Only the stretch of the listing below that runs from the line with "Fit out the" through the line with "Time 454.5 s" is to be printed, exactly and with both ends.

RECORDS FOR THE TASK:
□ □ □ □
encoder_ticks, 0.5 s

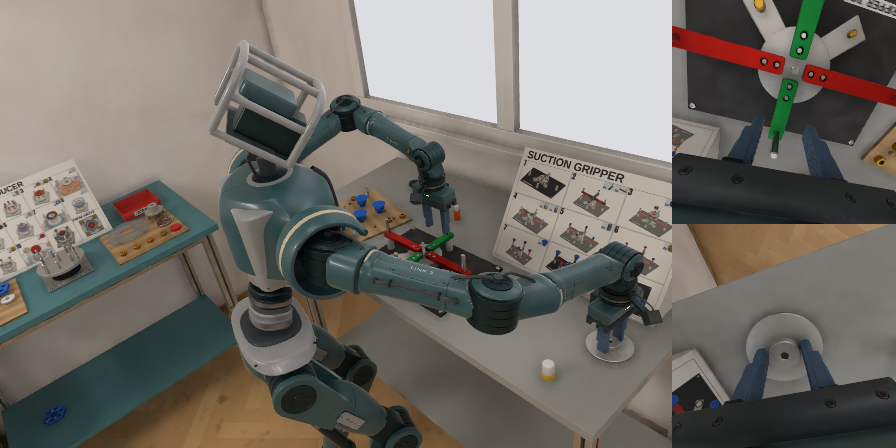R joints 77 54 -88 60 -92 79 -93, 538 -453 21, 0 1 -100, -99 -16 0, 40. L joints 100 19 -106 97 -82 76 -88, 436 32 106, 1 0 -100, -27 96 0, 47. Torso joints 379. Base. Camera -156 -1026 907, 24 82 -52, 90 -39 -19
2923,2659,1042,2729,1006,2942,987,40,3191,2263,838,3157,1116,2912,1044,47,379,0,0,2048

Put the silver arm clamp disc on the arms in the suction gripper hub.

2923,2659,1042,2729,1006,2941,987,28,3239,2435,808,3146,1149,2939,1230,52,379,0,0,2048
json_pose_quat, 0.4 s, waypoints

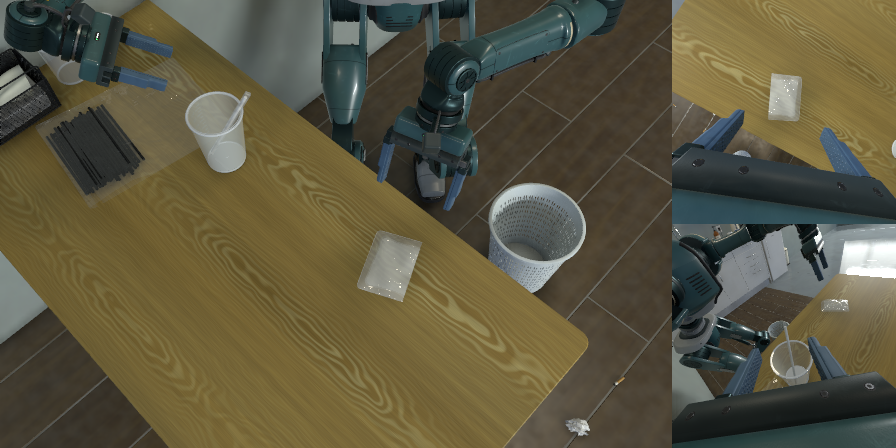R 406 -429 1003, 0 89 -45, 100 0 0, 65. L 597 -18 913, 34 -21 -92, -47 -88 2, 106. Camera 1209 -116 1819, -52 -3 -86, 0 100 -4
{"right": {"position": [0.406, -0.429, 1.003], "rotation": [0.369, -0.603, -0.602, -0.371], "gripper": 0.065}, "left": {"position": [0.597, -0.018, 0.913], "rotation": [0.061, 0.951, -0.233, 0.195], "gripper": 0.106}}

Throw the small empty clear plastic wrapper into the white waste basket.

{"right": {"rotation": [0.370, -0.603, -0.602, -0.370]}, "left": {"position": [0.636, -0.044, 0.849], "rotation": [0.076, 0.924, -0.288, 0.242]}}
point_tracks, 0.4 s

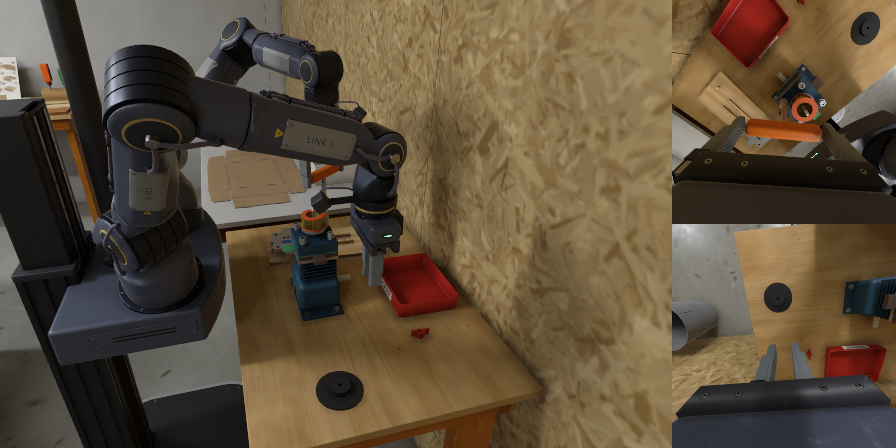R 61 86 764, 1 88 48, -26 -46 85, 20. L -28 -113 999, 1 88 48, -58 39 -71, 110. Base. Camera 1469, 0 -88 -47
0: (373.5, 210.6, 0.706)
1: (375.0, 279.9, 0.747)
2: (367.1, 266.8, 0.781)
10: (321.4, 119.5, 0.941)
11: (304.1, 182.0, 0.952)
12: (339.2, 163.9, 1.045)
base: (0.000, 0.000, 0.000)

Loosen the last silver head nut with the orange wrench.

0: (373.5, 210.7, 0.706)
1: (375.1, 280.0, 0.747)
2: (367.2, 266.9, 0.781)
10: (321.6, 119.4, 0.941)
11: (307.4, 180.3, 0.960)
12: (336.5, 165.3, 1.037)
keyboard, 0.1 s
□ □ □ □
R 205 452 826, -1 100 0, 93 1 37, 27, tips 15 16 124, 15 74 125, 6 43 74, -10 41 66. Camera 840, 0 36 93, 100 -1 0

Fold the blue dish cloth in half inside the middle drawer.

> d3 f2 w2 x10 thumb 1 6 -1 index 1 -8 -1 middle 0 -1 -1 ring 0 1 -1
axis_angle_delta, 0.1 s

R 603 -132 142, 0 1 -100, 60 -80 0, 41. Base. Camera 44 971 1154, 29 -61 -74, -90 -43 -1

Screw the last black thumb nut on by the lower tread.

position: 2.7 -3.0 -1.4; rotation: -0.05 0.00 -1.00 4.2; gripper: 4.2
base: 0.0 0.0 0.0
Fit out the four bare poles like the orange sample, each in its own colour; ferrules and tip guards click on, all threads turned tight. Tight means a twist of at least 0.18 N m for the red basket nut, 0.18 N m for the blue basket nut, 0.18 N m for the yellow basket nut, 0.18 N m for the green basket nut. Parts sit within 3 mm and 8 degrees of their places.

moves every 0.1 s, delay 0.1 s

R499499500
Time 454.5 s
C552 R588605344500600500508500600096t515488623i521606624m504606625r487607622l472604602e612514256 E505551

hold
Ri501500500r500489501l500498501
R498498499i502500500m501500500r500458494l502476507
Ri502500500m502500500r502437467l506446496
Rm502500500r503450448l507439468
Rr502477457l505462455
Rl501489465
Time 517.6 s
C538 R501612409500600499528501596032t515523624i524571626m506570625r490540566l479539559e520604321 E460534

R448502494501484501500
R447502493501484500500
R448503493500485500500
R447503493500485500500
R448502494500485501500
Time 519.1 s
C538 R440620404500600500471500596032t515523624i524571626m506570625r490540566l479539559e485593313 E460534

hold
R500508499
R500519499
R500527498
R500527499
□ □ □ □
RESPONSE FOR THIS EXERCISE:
Fit out the four bare poles like the orange sample, each in its own colour; ferrules and tip guards click on, all threads turned tight. Tight means a twist of at least 0.18 N m for the red basket nut, 0.18 N m for the blue basket nut, 0.18 N m for the yellow basket nut, 0.18 N m for the green basket nut. Parts sit within 3 mm and 8 degrees of their places.

moves every 0.1 s, delay 0.1 s

R499499500
Time 454.5 s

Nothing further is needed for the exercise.